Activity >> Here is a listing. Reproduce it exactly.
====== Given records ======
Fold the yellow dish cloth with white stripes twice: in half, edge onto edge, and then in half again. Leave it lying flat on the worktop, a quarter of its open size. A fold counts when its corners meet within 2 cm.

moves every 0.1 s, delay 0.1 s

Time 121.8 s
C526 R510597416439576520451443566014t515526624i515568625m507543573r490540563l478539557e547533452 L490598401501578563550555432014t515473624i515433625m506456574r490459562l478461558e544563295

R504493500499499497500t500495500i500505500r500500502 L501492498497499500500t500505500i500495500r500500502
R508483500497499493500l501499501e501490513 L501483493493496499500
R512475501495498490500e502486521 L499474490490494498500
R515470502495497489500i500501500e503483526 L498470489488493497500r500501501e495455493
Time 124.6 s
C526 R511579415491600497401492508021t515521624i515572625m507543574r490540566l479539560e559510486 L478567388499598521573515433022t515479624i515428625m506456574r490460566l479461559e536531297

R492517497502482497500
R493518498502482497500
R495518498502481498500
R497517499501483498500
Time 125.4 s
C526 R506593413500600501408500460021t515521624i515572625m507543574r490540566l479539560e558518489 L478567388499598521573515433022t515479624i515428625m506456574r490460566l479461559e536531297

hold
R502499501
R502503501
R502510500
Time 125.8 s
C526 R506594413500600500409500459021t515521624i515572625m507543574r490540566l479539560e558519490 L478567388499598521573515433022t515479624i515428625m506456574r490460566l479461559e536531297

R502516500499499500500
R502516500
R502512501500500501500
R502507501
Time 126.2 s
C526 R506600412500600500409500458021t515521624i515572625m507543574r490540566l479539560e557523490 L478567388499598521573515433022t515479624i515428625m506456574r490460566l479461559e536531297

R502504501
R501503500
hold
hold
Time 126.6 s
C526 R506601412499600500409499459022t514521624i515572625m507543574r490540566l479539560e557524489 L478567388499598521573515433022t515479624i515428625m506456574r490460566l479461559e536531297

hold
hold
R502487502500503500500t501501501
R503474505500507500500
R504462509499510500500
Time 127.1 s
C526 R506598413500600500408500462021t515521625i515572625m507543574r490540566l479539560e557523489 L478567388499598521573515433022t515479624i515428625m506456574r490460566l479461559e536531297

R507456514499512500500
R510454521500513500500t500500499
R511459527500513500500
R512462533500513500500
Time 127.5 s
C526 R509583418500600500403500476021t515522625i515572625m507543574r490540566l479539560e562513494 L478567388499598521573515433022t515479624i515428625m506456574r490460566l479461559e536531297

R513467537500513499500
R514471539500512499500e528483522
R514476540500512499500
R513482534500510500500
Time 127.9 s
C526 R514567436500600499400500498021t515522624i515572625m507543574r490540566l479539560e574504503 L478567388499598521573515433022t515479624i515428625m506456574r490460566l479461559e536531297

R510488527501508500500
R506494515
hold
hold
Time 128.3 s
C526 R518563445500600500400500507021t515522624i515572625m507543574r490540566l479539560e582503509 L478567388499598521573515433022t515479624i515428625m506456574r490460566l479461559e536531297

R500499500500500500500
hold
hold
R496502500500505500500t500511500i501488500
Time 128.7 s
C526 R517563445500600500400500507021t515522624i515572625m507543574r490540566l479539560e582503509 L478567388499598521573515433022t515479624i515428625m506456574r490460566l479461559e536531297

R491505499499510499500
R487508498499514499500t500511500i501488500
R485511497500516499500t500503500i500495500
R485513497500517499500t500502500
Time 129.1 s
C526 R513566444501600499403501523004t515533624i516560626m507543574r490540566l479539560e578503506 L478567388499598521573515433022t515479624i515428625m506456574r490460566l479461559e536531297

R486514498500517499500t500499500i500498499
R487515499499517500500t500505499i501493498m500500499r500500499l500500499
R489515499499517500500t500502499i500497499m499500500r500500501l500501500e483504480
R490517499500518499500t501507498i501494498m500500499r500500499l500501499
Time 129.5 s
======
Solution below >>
Fold the yellow dish cloth with white stripes twice: in half, edge onto edge, and then in half again. Leave it lying flat on the worktop, a quarter of its open size. A fold counts when its corners meet within 2 cm.

moves every 0.1 s, delay 0.1 s

Time 121.8 s
C526 R510597416439576520451443566014t515526624i515568625m507543573r490540563l478539557e547533452 L490598401501578563550555432014t515473624i515433625m506456574r490459562l478461558e544563295

R504493500499499497500t500495500i500505500r500500502 L501492498497499500500t500505500i500495500r500500502
R508483500497499493500l501499501e501490513 L501483493493496499500
R512475501495498490500e502486521 L499474490490494498500
R515470502495497489500i500501500e503483526 L498470489488493497500r500501501e495455493
Time 124.6 s
C526 R511579415491600497401492508021t515521624i515572625m507543574r490540566l479539560e559510486 L478567388499598521573515433022t515479624i515428625m506456574r490460566l479461559e536531297

R492517497502482497500
R493518498502482497500
R495518498502481498500
R497517499501483498500
Time 125.4 s
C526 R506593413500600501408500460021t515521624i515572625m507543574r490540566l479539560e558518489 L478567388499598521573515433022t515479624i515428625m506456574r490460566l479461559e536531297

hold
R502499501
R502503501
R502510500
Time 125.8 s
C526 R506594413500600500409500459021t515521624i515572625m507543574r490540566l479539560e558519490 L478567388499598521573515433022t515479624i515428625m506456574r490460566l479461559e536531297

R502516500499499500500
R502516500
R502512501500500501500
R502507501
Time 126.2 s
C526 R506600412500600500409500458021t515521624i515572625m507543574r490540566l479539560e557523490 L478567388499598521573515433022t515479624i515428625m506456574r490460566l479461559e536531297

R502504501
R501503500
hold
hold
Time 126.6 s
C526 R506601412499600500409499459022t514521624i515572625m507543574r490540566l479539560e557524489 L478567388499598521573515433022t515479624i515428625m506456574r490460566l479461559e536531297

hold
hold
R502487502500503500500t501501501
R503474505500507500500
R504462509499510500500
Time 127.1 s
C526 R506598413500600500408500462021t515521625i515572625m507543574r490540566l479539560e557523489 L478567388499598521573515433022t515479624i515428625m506456574r490460566l479461559e536531297

R507456514499512500500
R510454521500513500500t500500499
R511459527500513500500
R512462533500513500500
Time 127.5 s
C526 R509583418500600500403500476021t515522625i515572625m507543574r490540566l479539560e562513494 L478567388499598521573515433022t515479624i515428625m506456574r490460566l479461559e536531297

R513467537500513499500
R514471539500512499500e528483522
R514476540500512499500
R513482534500510500500
Time 127.9 s
C526 R514567436500600499400500498021t515522624i515572625m507543574r490540566l479539560e574504503 L478567388499598521573515433022t515479624i515428625m506456574r490460566l479461559e536531297

R510488527501508500500
R506494515
hold
hold
Time 128.3 s
C526 R518563445500600500400500507021t515522624i515572625m507543574r490540566l479539560e582503509 L478567388499598521573515433022t515479624i515428625m506456574r490460566l479461559e536531297

R500499500500500500500
hold
hold
R496502500500505500500t500511500i501488500
Time 128.7 s
C526 R517563445500600500400500507021t515522624i515572625m507543574r490540566l479539560e582503509 L478567388499598521573515433022t515479624i515428625m506456574r490460566l479461559e536531297

R491505499499510499500
R487508498499514499500t500511500i501488500
R485511497500516499500t500503500i500495500
R485513497500517499500t500502500
Time 129.1 s
C526 R513566444501600499403501523004t515533624i516560626m507543574r490540566l479539560e578503506 L478567388499598521573515433022t515479624i515428625m506456574r490460566l479461559e536531297

R486514498500517499500t500499500i500498499
R487515499499517500500t500505499i501493498m500500499r500500499l500500499
R489515499499517500500t500502499i500497499m499500500r500500501l500501500e483504480
R490517499500518499500t501507498i501494498m500500499r500500499l500501499
Time 129.5 s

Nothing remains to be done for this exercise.